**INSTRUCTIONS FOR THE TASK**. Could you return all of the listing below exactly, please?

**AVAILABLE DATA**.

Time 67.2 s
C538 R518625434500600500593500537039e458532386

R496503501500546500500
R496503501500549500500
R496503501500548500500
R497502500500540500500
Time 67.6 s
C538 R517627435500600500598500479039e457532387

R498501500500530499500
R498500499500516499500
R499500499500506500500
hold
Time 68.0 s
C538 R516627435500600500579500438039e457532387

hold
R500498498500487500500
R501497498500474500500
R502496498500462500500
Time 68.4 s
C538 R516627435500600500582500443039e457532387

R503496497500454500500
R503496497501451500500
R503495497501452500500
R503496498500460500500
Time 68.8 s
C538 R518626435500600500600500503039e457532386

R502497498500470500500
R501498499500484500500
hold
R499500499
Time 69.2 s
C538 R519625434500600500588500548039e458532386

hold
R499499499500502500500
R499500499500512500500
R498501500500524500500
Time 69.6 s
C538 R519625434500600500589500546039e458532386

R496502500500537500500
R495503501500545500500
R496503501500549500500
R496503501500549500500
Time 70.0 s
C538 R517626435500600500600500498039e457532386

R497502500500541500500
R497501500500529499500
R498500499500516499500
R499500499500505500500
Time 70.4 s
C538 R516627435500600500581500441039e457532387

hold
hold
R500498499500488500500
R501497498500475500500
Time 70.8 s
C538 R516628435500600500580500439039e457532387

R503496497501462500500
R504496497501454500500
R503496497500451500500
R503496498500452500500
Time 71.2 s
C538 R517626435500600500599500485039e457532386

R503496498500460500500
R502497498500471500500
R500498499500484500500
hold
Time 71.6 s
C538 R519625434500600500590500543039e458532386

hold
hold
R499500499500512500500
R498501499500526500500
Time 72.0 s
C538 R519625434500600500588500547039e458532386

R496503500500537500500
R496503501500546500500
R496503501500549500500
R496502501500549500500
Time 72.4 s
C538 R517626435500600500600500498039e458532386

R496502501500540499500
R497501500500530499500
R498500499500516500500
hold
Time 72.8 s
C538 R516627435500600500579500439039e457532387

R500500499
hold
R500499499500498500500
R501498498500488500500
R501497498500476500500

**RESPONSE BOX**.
Time 67.2 s
C538 R518625434500600500593500537039e458532386

R496503501500546500500
R496503501500549500500
R496503501500548500500
R497502500500540500500
Time 67.6 s
C538 R517627435500600500598500479039e457532387

R498501500500530499500
R498500499500516499500
R499500499500506500500
hold
Time 68.0 s
C538 R516627435500600500579500438039e457532387

hold
R500498498500487500500
R501497498500474500500
R502496498500462500500
Time 68.4 s
C538 R516627435500600500582500443039e457532387

R503496497500454500500
R503496497501451500500
R503495497501452500500
R503496498500460500500
Time 68.8 s
C538 R518626435500600500600500503039e457532386

R502497498500470500500
R501498499500484500500
hold
R499500499
Time 69.2 s
C538 R519625434500600500588500548039e458532386

hold
R499499499500502500500
R499500499500512500500
R498501500500524500500
Time 69.6 s
C538 R519625434500600500589500546039e458532386

R496502500500537500500
R495503501500545500500
R496503501500549500500
R496503501500549500500
Time 70.0 s
C538 R517626435500600500600500498039e457532386

R497502500500541500500
R497501500500529499500
R498500499500516499500
R499500499500505500500
Time 70.4 s
C538 R516627435500600500581500441039e457532387

hold
hold
R500498499500488500500
R501497498500475500500
Time 70.8 s
C538 R516628435500600500580500439039e457532387

R503496497501462500500
R504496497501454500500
R503496497500451500500
R503496498500452500500
Time 71.2 s
C538 R517626435500600500599500485039e457532386

R503496498500460500500
R502497498500471500500
R500498499500484500500
hold
Time 71.6 s
C538 R519625434500600500590500543039e458532386

hold
hold
R499500499500512500500
R498501499500526500500
Time 72.0 s
C538 R519625434500600500588500547039e458532386

R496503500500537500500
R496503501500546500500
R496503501500549500500
R496502501500549500500
Time 72.4 s
C538 R517626435500600500600500498039e458532386

R496502501500540499500
R497501500500530499500
R498500499500516500500
hold
Time 72.8 s
C538 R516627435500600500579500439039e457532387

R500500499
hold
R500499499500498500500
R501498498500488500500
R501497498500476500500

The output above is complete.